Lady Corvane, wajahnya pucat setajam belati, menyipitkan mata. “Bayangan adalah musuh, memang. Tapi lebih berbahaya dari bayangan adalah rakyat yang mulai bersorak untuknya. Kalau mereka melihat api biru sebagai penyelamat, apa gunanya lagi mahkota emas?”
Seorang bangsawan muda, Lord Fenric, menunduk tapi bersuara lantang. “Kalau kita biarkan dia masuk ke ibukota, tak peduli apa kata Raja Aldric… semua mata akan beralih padanya. Aku lebih suka melihat bayangan berkuasa daripada api itu mengambil takhta.”
Perdebatan berlangsung sengit. Ada yang menganggap Edrick ancaman, ada pula yang berharap ia bisa menjadi senjata baru melawan bayangan.
Akhirnya, Lady Corvane mengangkat cangkir anggur. “Kita tidak bisa menunggu Aldric memutuskan. Kalau Hale datang, kita harus sudah siap dengan racun di piala, pisau di bayangan, dan mata-mata di setiap lorong.”
Semua mengangguk.
Di balik tirai ruangan, seorang pelayan muda mendengar semuanya. Napasnya bergetar, tangannya gemetar menggenggam nampan kosong. Ia berlari keluar, menembus lorong gelap, menuju ke kamar kecil di bawah tanah.

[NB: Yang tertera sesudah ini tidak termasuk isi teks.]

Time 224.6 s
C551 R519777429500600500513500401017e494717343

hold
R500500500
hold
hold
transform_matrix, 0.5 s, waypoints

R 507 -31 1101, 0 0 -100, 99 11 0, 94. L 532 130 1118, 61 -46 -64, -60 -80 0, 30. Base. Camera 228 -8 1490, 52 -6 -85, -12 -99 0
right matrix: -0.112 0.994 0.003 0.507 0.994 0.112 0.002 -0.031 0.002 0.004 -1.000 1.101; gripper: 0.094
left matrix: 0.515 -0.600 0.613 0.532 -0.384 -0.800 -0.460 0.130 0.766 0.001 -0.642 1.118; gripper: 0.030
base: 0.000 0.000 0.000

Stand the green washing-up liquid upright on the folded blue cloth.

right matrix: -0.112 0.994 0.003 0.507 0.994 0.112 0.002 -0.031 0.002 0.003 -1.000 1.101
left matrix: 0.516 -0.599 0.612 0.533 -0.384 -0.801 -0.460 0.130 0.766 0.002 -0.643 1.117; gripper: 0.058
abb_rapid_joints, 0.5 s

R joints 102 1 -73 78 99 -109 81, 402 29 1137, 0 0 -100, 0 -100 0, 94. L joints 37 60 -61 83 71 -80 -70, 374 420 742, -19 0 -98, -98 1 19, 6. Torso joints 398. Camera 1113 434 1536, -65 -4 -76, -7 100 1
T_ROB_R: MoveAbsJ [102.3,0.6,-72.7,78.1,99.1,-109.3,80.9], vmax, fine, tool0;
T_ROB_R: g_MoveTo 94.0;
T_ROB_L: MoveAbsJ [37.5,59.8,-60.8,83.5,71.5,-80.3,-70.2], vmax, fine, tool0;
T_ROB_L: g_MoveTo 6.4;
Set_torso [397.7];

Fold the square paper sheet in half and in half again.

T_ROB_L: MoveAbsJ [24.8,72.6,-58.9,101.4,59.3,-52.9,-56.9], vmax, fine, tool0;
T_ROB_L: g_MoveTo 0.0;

Di sana, ia membuka cermin kecil. Dari cermin itu, kabut hitam menyebar, dan suara dalam muncul.
“Laporan,” desis suara itu.
Pelayan menunduk dalam. “Bangsawan… mereka bersekutu. Mereka berencana membunuh Pangeran Hale sebelum ia menginjakkan kaki di istana.”
Suara itu tertawa rendah, bergema bagai bisikan ribuan mulut. “Bagus… biarkan mereka melakukannya. Semakin mereka membenci api, semakin mudah bayangan menyusup ke mahkota.”
Sementara itu, di jalan selatan jauh dari ibukota, Edrick menunggang kudanya, tanpa tahu bahwa bukan hanya bayangan yang menantinya.
Musuh terbesarnya mungkin bukan Malrik di kegelapan, tapi darah bangsawan yang seharusnya menjadi sekutunya.